Compositions in Connellsville is a new series of posts I’m starting where I take a look at children’s media outside of Adventures in Odyssey. In this first part of the series, I’ll be taking a look at Arthur’s belief in divine intervention in Howard Pyle’s The Story of King Arthur and His Knights. Pyle’s book is a 1903 version of the legends of Arthur written for children.


King Arthur goes into battle without fear, confident that God wants him as King, and therefore believes that other knights cannot slay him unless God allows. Therefore, whenever going into a battle with another knight who claims that he will kill Arthur, Arthur tells his opponent that he will only die in that battle if God, or the heavens, allow it. Howard Pyle exemplifies these ideas of God’s sovereignty in different places throughout The Book of King Arthur, the first part of his publication The Story of King Arthur and His Knights, but he shows these ideas especially the first time that Arthur mentions them. Even when not referring to God directly, Arthur believes that some supernatural, spiritual being, or beings, continually protect him so that he can serve the people of his kingdom as long as God plans for him to remain king. Ever since Arthur pulled the sword out of the iron anvil, he has known that God wanted him to rule the kingdom, and so he knows that he needs to stay alive and healthy as long as possible in order to better serve and protect the people of his kingdom. Arthur displays his belief in divine intervention in order to keep himself alive as king as long as God wills for the first time before his battle with the Sable Knight. Before that battle, the Sable Knight tells King Arthur that he will surely slay him and hang his shield on the apple tree with all the other shields that the Sable Knight has collected. Later, he battles the Duke of North Umber for the Lady Guinevere and King Leodegrance and demonstrates the same beliefs as he had previously shown in his battle with the Sable Knight. Pyle illustrates King Arthur’s biblical confidence in the fact that God has the power to veto humans’ desires to kill or to let another person live, a display of faith in God that readers should emulate in their Christian life.
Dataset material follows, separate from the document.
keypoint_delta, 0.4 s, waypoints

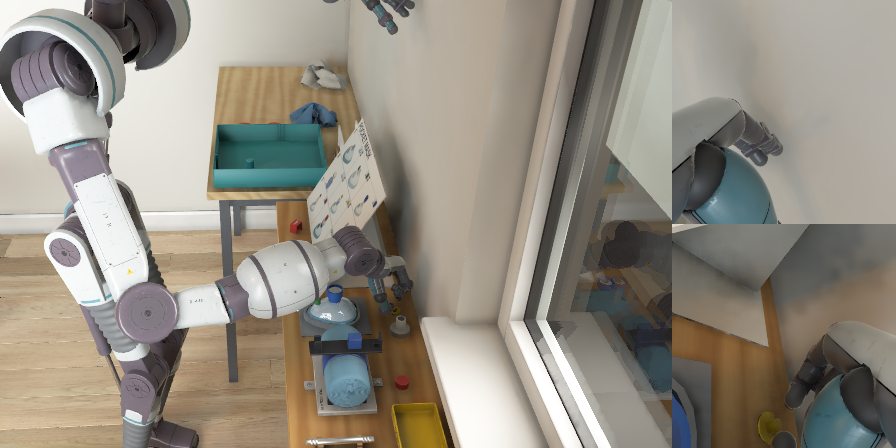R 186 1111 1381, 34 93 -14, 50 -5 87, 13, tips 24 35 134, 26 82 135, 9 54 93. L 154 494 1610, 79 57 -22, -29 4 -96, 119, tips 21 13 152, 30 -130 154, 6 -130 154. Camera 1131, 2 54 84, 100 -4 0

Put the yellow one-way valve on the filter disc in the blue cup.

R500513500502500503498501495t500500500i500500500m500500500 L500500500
In the most important instance of King Arthur displaying his belief in God’s sovereignty, Arthur had gone to challenge a sable knight who had rudely killed a man and taken his shield as a trophy. This scenario shows Arthur’s belief that God will allow him to die only when His perfect timing has come. When Arthur arrived and challenged the Sable Knight to a battle, the Sable Knight told him that he would surely defeat King Arthur, although he did not recognize Arthur as the king. Arthur calmly replied that the Sable Knight could only slay him if the heavens allowed, saying “I do believe that that shall be as Heaven willeth, and not as thou willest,” (Pyle 34) displaying his underlying belief in God’s sovereignty over human life. Scripture clearly supports this fact when the psalmist writes “Our God is a God of salvation, and to God, the Lord, belong deliverances from death,” (English Standard Version, Psalm 68.20) acknowledging God’s control over “deliverances from death.” King Arthur’s faith in divine sovereignty causes his fearlessness in battle as if he dies he knows that God planned it that way, and if he lives he can continue serving as king in the way that God leads him to. Paul’s ideas about life and death line up with the interpretation of Arthur’s statement about what Heaven willeth when he writes in his letter to the Philippians, “For me to live is Christ and to die is gain,” (Phil. 1.21) By comparing Arthur’s belief with the biblical concept, one can see how Arthur believed in the biblical concept of divine intervention.

Modern society would benefit from such unwavering faith in God’s sovereignty and ability to intervene in human affairs. When Christians apply the same kind of incredible faith that Arthur had in their everyday lives, the results have dramatic effects. Similarly to how King Arthur demonstrated his faith in God’s control over Arthur’s life during battle, modern Christians can apply faith in God’s sovereignty to a wide range of situations. For example, if events do not go according to human plans, the Apostle Paul’s words can comfort Christians making them aware of the fact that God works all things for His greater good. Paul wrote in his letter to the Romans saying that we know that “for those who love God all things work together for good,” (Rom. 8.28) and Christians can draw this out of the context of King Arthur’s words in The Story of King Arthur and His Knights. Christians should have faith that God ultimately controls life and death, as well as smaller things, not humans.


Works Cited

Bible, The. The English Standard Version, Crossway, 2001.

Pyle, Howard. The Story of King Arthur and His Knights. Charles Scribner’s Sons, 1903.